Тут было свободнее, было всего два стола, но оттого, что ламповый свет истекал не сверху, а сбоку и тени густо лежали на полу и на стенах, ощущения просторности не было. Когда Тупальский присел, то увидел перед собой совершенно гладкую, как куриное яйцо, голову, она едва возвышалась над столом, который был укрыт черным стеклом и был почти свободен от бумаг и от всего канцелярского. Голова как бы вырастала прямо из стола, отражаясь в стекле, так, собственно, Тупальский, склонный иногда впадать в мистику, и подумал — что из стола вырастает эта голова.
Заговорил этот человек басом, он справился о здоровье, о настроении и, не переставая все так же остро всматриваться спрятанными в глубине черепа глазами, заговорил о зиме, которая, по приметам, должна быть крутой, люто-морозной, потом, после короткой паузы, бывшей не столь выражением внутреннего напряжения и душевной работы, сколь тактическим приемом, сказал:
— Мы, Вениамин Маркович, обдумали тут ваше трудоустройство. Полагаем, что вы не откажетесь послужить... В сообразительных, грамотных, честных людях наша рабоче-крестьянская власть испытывает на данном этапе острую нужду, потребность, понимаете. И поэтому... Вам предлагается работа в отделе недвижимых имуществ. Пока еще отдела как такового нет, идет переформировка, но... вам предлагаем. Предупреждаю, место хлопотное, в бегах всё будете, ну, да вам это и как раз. Не то что сидеть с нами, стариками. Повторяю, хлопотное место и... и... — тут под лампой на гладком черепе произошло легкое, едва приметное движение теней, — и веселое для вас будет. Вот... Не принуждаем торопиться. Обдумайте. А этак через день-два покажетесь. А пока... с местом жительства. Для холостяков из советского аппарата у нас есть комната. Если вам подойдет, то что ж, и совсем славно. Квартировать у кого-то, входить в зависимость — не совсем хорошо в глазах народа. За нами теперь со всем пристрастием глядят, ничего не упускают из виду. Вот я и говорю... А теперь вот вам записочка, предъявите коменданту... Вас устроят в комнатах...

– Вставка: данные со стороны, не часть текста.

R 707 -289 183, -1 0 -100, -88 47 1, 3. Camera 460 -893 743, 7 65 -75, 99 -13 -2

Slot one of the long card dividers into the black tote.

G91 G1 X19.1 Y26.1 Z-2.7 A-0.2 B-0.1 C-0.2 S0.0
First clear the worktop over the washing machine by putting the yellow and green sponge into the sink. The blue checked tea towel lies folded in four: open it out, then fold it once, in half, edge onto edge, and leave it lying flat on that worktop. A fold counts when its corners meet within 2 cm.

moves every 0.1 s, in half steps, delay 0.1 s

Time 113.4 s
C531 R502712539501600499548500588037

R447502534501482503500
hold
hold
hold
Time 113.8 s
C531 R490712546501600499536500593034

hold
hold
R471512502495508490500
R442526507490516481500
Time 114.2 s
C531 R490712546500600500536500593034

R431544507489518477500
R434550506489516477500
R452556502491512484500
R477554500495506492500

Тупальский ожидал, что будет задан вопрос о принадлежности к партиям, но начальник вежливо поднялся, и оттого, что поднялся, он не стал выше, протянул руку через стол. Ладонь у него оказалась крупной, жесткой и ухватистой. Рыжие пучки сочной растительности на фалангах пальцев были будто приклеенными.
Тупальский через коридор проходил сдержанно, его в плечо торкал тот, белоглазый, мотал в воздухе шапкой и спрашивал сообщнически:
— Ну что там, браток? Кто? Чего они там тебе?.. Я же говорю, курвы они там все. Курвы!

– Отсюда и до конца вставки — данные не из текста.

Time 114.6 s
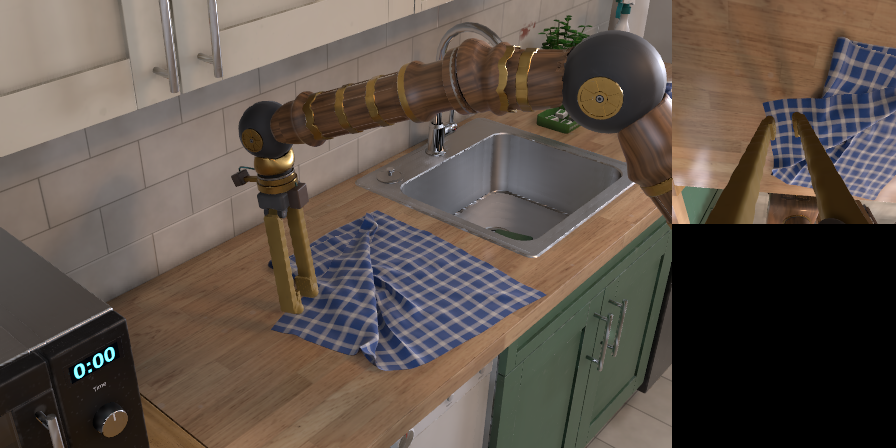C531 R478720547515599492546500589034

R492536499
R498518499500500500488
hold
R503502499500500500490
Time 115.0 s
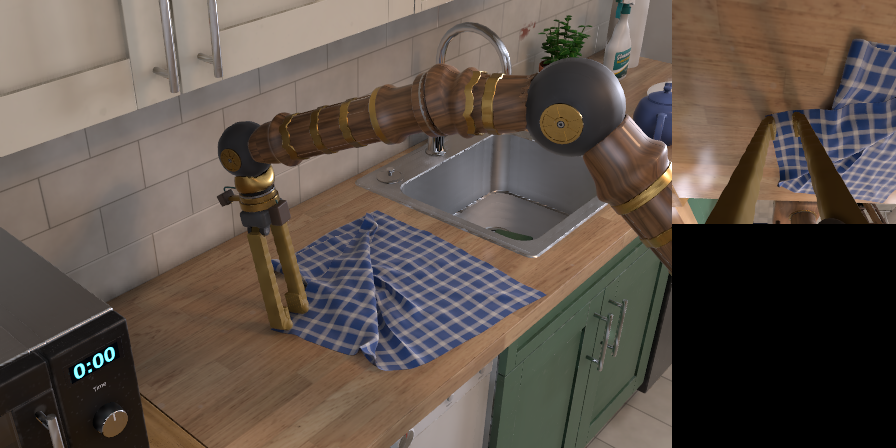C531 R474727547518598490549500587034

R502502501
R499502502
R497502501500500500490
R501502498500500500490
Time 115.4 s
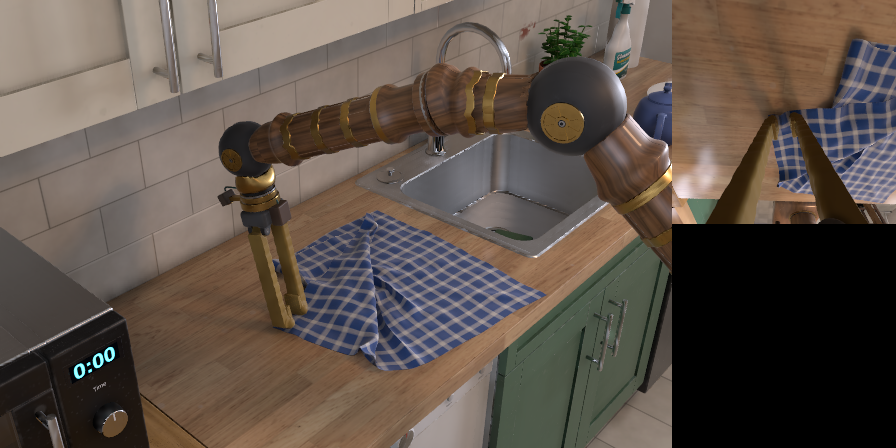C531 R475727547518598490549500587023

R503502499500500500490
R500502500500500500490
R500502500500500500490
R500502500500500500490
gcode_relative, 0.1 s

— Дак нет, люди там, — отвечал Тупальский в явном смятении.
Сдержанным шагом Тупальский сошел с этажа по ступеням крутой лестницы, выравнивая спину, освобождаясь от смятения и набирая в себе достоинства. Так же сдержанно прошел он через пространство площади, на краю которой у коновязи мерзла одинокая, запорошиваемая снегом лошадь. Оглянулся на другой стороне, уже за площадью, в глубине улицы; окна на этаже слали ему матово-рябой свет.

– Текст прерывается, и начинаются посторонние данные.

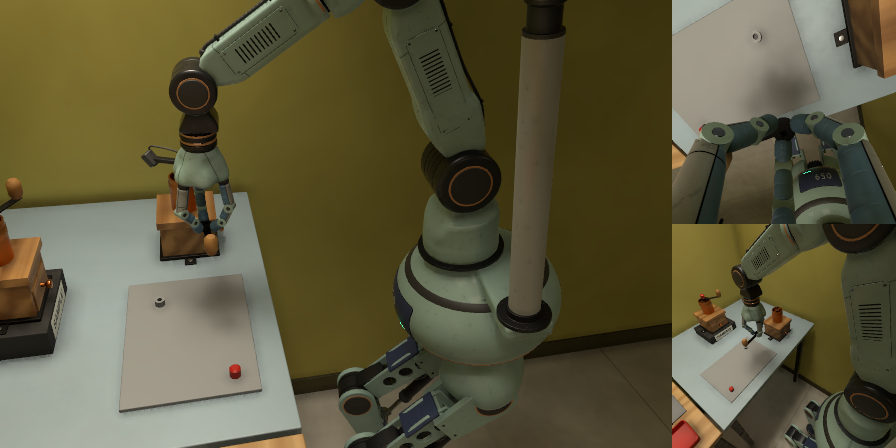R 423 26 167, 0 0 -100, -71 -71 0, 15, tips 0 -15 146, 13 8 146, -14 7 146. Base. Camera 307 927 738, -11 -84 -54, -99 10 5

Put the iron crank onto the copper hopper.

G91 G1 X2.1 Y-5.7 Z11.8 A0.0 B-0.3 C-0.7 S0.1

По темноте, мимо заглохших обывательских дворов летел Тупальский уже не сдерживая себя, а в дом вбежал с жаром в груди.
— Дорогой дядюшка, слышишь! Тысячу лет не догадаешься, зачем твоего племянника вызвала советская власть. Тысячу лет! — зашумел он на пороге.
— Ну-ну. — Мирон Мироныч все так же согнуто грелся у раскрытой дверцы голландки, не зажигая лампы. Пучок света с примесью дыма упирался в стену, рядок медных пуговиц на шинели, висевшей там, отблескивал горящими угольями. Остальные части комнаты — потолок, окна, голбец и прочее — хоронились в устоявшемся слоеном мраке, и комната оттого зауживалась до щели, и сам дядюшка как бы застрял в этой щели.
— Да ты слушай! — шумел Тупальский, сбрасывая на пол шапку и полушубок. — Тысячу лет!.. Ни за какие коврижки не угадать.
— Ну-ну, — отвечал Мирон Мироныч. Он снял с лампы пузатое стекло, подсунул туда горящую спичку, дохнуло керосином, фитилек надростился рубиновым треуголком, а когда стекло опять было поставлено на свое место, то этот огонек на фитильке разом широко раздвинулся, обратился в живой упругий букетик.